[Date Prev][Date Next][Thread Prev][Thread Next][Date Index][Thread Index]

[Xen-changelog] [xen-unstable] x86: IRQ Migration logic enhancement.



# HG changeset patch
# User Keir Fraser <keir.fraser@xxxxxxxxxx>
# Date 1256564018 0
# Node ID 42e9682e4b6143462d8ebb8ba5bdd46144f90faf
# Parent  f0be14bb3f7a4d9e9d865b3a4c1433a25051ee87
x86: IRQ Migration logic enhancement.

To programme MSI's addr/vector safely, delay irq migration
operation before acking next interrupt.

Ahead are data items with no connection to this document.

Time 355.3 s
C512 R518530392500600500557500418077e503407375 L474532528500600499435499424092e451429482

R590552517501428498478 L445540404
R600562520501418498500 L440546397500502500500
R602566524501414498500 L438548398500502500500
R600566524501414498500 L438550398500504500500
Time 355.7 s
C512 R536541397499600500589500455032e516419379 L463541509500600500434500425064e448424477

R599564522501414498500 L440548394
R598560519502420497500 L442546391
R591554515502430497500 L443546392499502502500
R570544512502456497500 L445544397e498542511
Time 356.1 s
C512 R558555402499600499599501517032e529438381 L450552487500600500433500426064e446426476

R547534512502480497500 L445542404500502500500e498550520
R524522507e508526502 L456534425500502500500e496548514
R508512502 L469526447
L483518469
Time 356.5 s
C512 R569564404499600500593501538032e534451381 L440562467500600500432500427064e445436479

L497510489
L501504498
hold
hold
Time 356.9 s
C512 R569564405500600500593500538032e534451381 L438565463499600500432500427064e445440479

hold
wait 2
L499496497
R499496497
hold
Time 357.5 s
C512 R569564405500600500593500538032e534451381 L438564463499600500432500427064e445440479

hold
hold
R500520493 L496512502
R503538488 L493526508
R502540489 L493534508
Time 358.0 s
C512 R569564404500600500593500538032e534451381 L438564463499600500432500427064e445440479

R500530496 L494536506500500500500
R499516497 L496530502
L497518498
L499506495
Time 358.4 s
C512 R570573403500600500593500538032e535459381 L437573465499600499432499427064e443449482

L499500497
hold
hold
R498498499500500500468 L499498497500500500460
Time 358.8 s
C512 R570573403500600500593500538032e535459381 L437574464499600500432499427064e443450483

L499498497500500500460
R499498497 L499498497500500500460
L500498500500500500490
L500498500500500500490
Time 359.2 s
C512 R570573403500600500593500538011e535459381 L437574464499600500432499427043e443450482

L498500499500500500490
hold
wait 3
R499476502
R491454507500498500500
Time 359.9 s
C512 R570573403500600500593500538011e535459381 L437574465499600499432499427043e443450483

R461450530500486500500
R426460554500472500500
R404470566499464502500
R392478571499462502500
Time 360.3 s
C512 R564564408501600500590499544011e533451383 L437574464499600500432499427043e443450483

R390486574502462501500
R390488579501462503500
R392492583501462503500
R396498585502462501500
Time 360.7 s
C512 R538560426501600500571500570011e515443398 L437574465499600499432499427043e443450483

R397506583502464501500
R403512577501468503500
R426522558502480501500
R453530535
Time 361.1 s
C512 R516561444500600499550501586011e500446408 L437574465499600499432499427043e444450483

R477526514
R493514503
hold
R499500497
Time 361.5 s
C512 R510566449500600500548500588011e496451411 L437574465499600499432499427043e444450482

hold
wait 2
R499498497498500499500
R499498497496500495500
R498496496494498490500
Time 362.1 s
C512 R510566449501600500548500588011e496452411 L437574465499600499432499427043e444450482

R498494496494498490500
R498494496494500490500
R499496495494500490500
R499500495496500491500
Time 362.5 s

In this way, it should
avoid inconsistent interrupts generation due to non-atomic writing
addr and data registers about MSI.

Port the logic from Linux and tailor it for Xen.

Signed-off-by: Xiantao Zhang <xiantao.zhang@xxxxxxxxx>
---
 xen/arch/x86/hpet.c           |    1 
 xen/arch/x86/hvm/hvm.c        |    2 -
 xen/arch/x86/io_apic.c        |   42 ++++++++++++++++++++++++++++
 xen/arch/x86/irq.c            |   61 ++++++++++++++++++++++++++++++++++++++++++
 xen/arch/x86/msi.c            |    4 --
 xen/include/asm-x86/io_apic.h |    9 ++++++
 xen/include/asm-x86/irq.h     |    6 ++++
 xen/include/xen/irq.h         |    2 +
 8 files changed, 122 insertions(+), 5 deletions(-)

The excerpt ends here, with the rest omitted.